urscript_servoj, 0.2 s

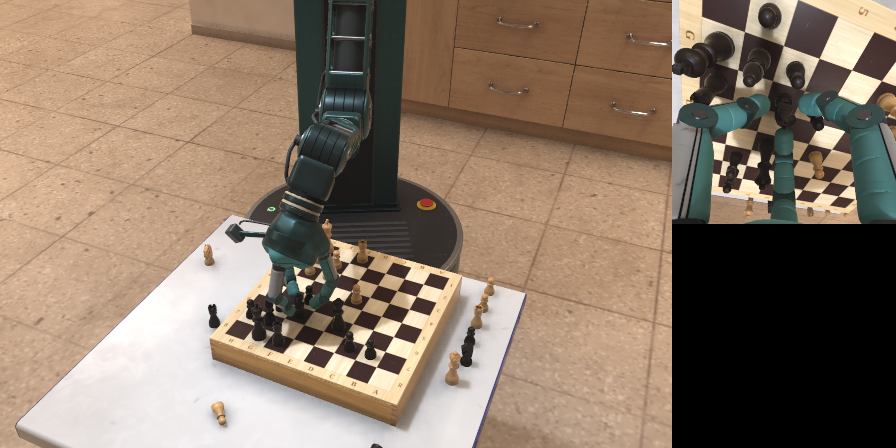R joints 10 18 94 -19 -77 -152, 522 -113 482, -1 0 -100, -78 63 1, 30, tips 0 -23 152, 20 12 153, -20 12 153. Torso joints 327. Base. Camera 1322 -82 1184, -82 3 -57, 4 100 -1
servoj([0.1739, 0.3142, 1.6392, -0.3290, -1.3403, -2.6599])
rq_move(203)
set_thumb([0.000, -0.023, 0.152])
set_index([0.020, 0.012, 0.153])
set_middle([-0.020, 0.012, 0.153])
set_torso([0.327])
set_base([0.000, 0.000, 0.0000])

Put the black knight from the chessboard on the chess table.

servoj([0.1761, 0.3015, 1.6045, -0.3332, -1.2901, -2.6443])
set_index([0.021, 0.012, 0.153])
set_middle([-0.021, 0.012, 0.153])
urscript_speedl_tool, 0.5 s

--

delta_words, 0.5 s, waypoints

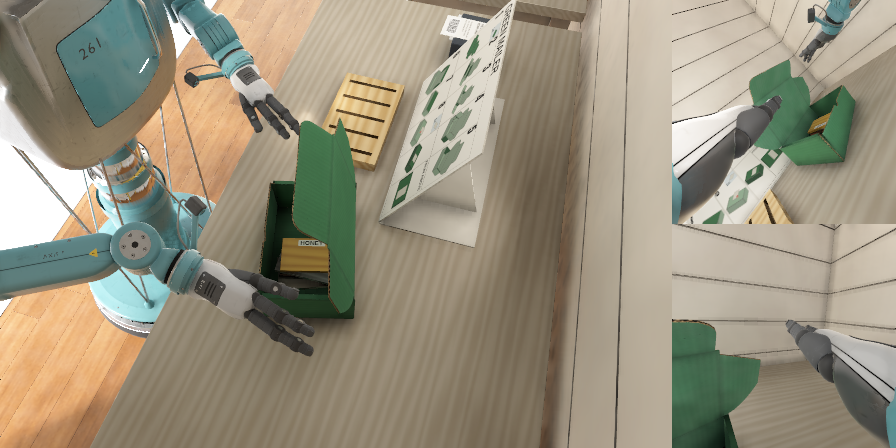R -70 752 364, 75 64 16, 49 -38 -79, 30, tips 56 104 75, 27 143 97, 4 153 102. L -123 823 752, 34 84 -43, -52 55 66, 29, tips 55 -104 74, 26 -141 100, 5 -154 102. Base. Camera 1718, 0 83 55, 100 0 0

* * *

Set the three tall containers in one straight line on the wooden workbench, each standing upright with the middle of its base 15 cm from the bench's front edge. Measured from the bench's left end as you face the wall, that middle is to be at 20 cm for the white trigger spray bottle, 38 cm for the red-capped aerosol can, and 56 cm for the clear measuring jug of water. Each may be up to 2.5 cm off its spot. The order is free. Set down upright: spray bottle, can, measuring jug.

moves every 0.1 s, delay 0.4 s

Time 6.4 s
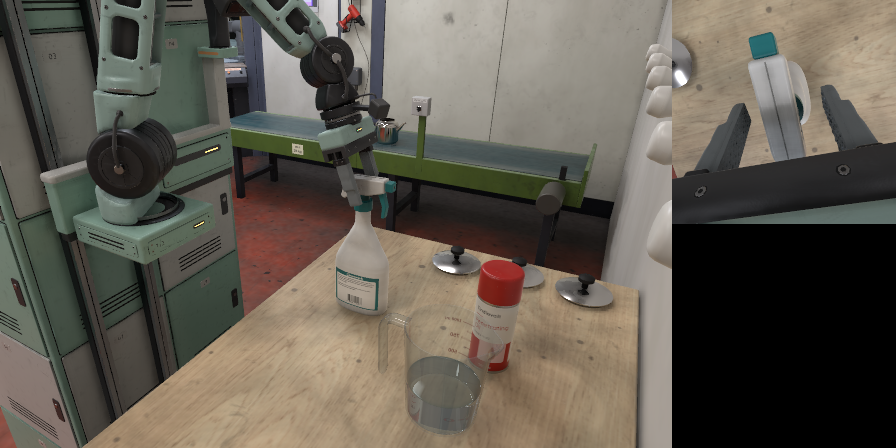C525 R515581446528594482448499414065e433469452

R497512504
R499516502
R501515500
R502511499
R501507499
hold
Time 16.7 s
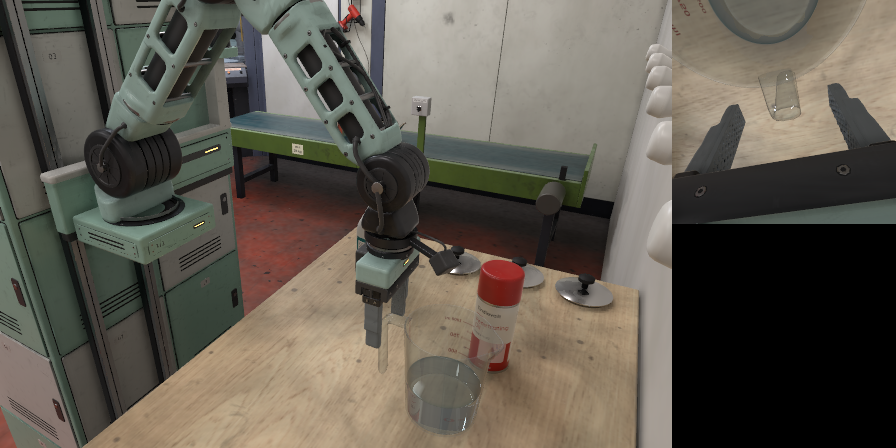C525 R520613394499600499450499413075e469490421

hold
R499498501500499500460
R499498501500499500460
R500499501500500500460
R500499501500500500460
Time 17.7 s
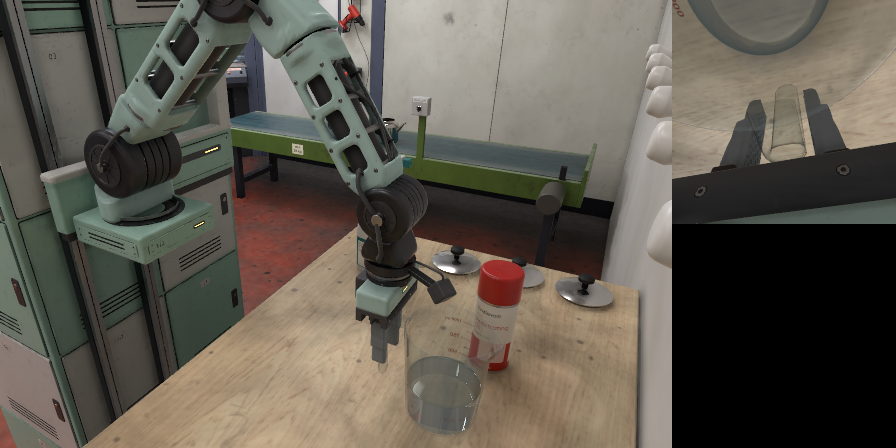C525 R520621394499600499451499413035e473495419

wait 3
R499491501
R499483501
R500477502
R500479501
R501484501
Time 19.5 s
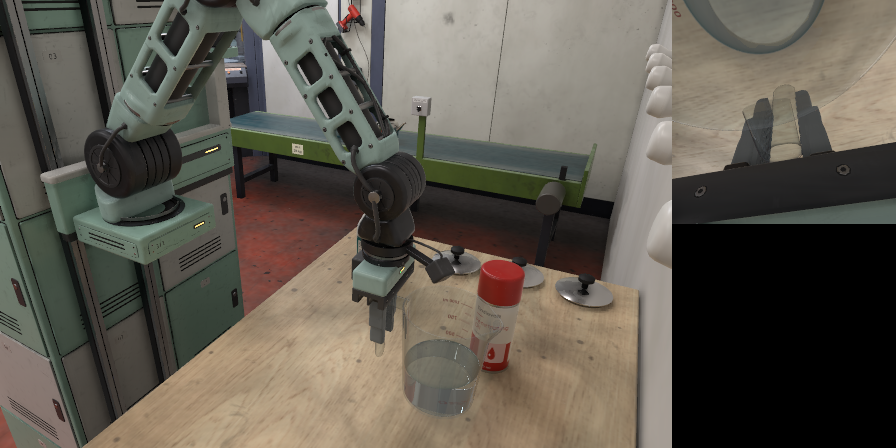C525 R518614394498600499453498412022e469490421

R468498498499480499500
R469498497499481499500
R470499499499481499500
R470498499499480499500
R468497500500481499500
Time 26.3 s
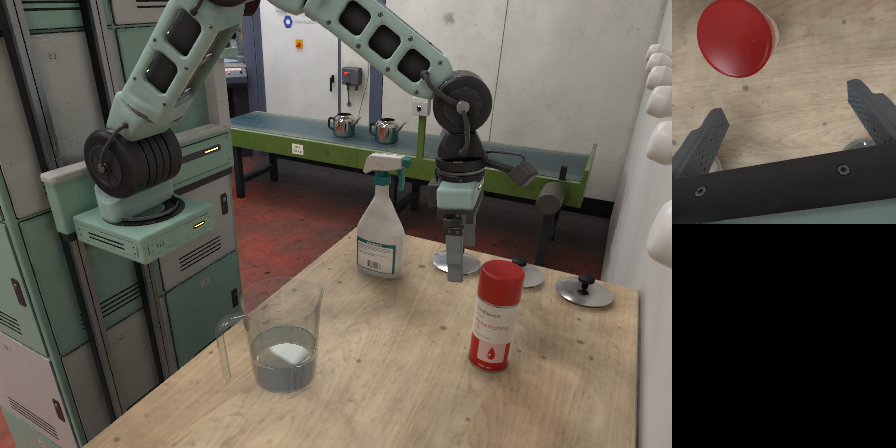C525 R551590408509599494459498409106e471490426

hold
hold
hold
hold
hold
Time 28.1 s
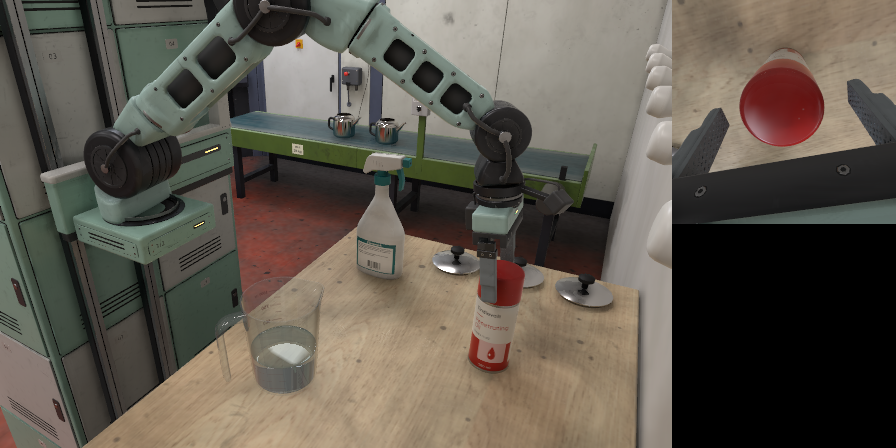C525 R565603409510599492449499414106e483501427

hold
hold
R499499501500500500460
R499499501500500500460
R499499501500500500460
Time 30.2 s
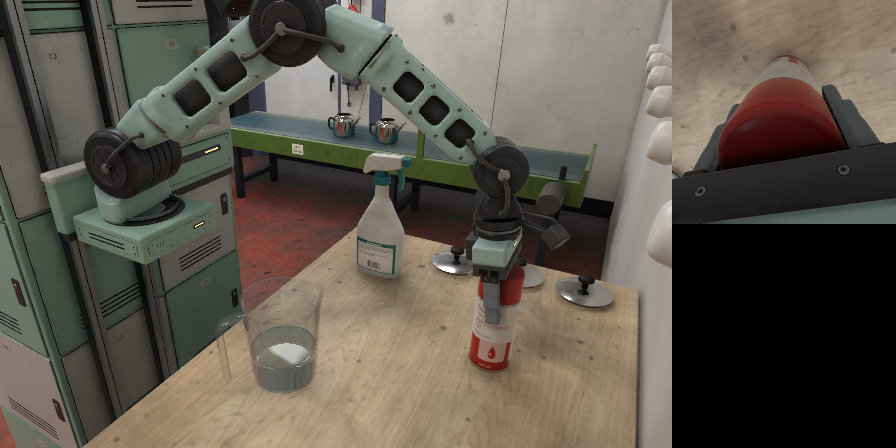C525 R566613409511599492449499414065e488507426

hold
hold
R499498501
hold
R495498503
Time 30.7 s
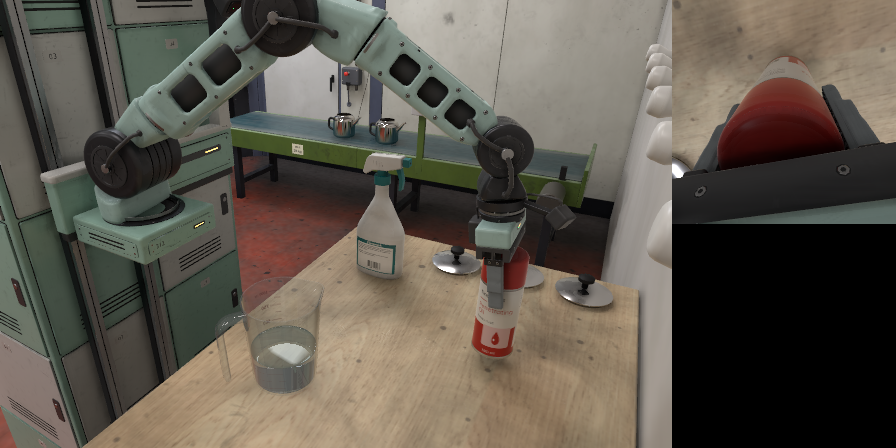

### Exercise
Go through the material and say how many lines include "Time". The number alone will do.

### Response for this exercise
8